Feb 19, 2008

My Head Is In The Cloud This Morning

Last week I posted the following to twitter:

We’ve assembled 8 of the top developers we know and are talking about the future of the lamp stack

That was not entirely accurate. We put together an impromptu lunch last week and invited some of the top developers from our portfolio companies located in NYC to attend. We know a lot of great developers who didn’t attend the lunch. I wish they could have. Because it was fantastic.

We discussed the lamp stack (and derivatives) that almost every single one of them run their web app on. We discussed the scaling issues that they have all faced. And we discussed what we should be looking for in the future to make those scaling issues easier.
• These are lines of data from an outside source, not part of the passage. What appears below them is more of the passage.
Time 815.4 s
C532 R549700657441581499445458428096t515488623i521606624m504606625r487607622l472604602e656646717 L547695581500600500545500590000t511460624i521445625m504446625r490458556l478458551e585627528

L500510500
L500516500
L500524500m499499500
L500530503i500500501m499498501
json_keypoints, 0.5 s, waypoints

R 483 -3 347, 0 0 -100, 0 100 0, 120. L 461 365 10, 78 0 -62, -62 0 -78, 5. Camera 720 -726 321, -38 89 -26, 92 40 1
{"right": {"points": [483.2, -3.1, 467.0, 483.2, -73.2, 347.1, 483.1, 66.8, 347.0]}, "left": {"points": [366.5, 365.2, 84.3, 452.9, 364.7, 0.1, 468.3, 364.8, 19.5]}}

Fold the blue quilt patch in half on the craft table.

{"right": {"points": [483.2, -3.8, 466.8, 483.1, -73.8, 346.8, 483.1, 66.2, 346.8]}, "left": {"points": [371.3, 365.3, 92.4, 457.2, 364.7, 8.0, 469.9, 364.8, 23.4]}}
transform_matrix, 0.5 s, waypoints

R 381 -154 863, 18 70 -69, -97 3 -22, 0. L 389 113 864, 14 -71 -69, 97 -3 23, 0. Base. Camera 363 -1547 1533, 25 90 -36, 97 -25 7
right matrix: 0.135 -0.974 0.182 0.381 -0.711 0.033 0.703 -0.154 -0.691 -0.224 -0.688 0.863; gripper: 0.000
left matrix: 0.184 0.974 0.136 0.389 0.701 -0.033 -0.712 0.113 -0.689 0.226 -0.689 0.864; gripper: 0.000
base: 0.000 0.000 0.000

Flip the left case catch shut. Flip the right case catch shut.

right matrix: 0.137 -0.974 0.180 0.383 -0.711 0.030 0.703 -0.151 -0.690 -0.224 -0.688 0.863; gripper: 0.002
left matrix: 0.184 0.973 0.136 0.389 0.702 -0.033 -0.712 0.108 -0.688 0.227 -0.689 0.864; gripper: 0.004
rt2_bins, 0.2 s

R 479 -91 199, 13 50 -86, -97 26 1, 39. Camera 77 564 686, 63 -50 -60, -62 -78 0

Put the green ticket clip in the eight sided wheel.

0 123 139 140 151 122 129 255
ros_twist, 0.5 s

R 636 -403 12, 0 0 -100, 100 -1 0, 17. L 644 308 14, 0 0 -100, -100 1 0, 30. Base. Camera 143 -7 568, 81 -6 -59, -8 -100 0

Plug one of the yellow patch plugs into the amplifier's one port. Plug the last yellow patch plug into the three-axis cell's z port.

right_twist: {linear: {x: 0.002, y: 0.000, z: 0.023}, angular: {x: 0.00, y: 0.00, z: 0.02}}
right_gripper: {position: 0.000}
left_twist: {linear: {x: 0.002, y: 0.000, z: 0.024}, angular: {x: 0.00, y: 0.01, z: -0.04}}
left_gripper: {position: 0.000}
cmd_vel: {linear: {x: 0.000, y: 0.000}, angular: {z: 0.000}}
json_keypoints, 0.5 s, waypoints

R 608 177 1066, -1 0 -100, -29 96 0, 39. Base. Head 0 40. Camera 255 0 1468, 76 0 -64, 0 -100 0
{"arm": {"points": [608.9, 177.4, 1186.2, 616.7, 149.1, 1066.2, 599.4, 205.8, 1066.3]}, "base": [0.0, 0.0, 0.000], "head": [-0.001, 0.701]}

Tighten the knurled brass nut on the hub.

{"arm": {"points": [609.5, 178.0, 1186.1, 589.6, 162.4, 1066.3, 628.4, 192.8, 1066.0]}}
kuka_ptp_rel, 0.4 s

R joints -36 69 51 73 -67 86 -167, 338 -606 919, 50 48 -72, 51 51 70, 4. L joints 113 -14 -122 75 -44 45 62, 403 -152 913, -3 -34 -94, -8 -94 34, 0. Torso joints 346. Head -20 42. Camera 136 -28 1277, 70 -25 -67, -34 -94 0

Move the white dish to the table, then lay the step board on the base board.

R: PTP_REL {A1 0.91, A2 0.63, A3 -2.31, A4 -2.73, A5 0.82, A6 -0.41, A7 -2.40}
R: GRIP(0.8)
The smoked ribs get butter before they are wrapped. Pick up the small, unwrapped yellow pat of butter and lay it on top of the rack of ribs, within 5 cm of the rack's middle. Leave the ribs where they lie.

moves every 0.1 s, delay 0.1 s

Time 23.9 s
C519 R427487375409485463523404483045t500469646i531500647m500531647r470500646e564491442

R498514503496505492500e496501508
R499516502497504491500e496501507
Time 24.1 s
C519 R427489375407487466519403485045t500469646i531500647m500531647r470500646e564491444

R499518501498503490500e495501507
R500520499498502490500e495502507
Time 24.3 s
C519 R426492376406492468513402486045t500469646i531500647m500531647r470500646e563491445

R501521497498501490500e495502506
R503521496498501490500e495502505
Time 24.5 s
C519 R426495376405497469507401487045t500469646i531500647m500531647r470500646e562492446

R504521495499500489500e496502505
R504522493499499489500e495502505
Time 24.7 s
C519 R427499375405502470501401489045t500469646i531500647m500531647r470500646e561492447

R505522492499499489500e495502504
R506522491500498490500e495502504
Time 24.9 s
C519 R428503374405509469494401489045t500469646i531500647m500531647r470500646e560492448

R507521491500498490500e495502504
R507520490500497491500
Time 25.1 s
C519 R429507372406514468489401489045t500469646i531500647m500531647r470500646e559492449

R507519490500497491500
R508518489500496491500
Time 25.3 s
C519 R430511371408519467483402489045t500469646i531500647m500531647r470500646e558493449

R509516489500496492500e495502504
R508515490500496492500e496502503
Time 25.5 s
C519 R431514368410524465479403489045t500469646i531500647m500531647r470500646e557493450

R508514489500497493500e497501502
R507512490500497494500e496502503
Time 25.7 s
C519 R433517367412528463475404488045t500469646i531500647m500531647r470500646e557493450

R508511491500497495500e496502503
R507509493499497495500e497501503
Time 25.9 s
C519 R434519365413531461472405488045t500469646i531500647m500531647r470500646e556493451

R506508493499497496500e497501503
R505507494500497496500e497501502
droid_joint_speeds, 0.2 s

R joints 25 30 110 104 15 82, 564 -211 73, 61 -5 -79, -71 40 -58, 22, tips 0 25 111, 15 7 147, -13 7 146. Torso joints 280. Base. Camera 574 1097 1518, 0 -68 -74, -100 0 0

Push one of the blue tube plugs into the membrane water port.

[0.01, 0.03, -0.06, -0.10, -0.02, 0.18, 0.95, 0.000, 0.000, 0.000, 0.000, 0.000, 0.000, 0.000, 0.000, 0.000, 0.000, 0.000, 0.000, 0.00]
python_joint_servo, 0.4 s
The first post (that I know of) that has resulted from that lunch is Alex Iskold’s cloud computing post on Read Write Web. For those of you who don’t know Alex, he is the founder and CEO of our portfolio company Adaptive Blue, he’s a great developer, and he also writes awesome blog posts at Read Write Web.

I dont’ want to summarize Alex’ post here because I think it’s an excellent discussion of scaling issues that the lamp stack creates and how cloud computing can overcome some of them for some companies.

Alex is a huge fan of relying on others to deal with the scaling issues so his company can focus on the application itself. Last year at our portfolio company offsite, when we were having a similar discussion, he said:

think about it, if you can’t trust Amazon to be up, who can you trust?

Of course, the day after our lunch last week, S3 went down for what seemed like the entire morning east coast time. Alex acknowledges that risk in his post and quotes my partner Albert Wenger who once told Alex:

We live in a stochastic world, but people fail to grasp it because all they experience is right now.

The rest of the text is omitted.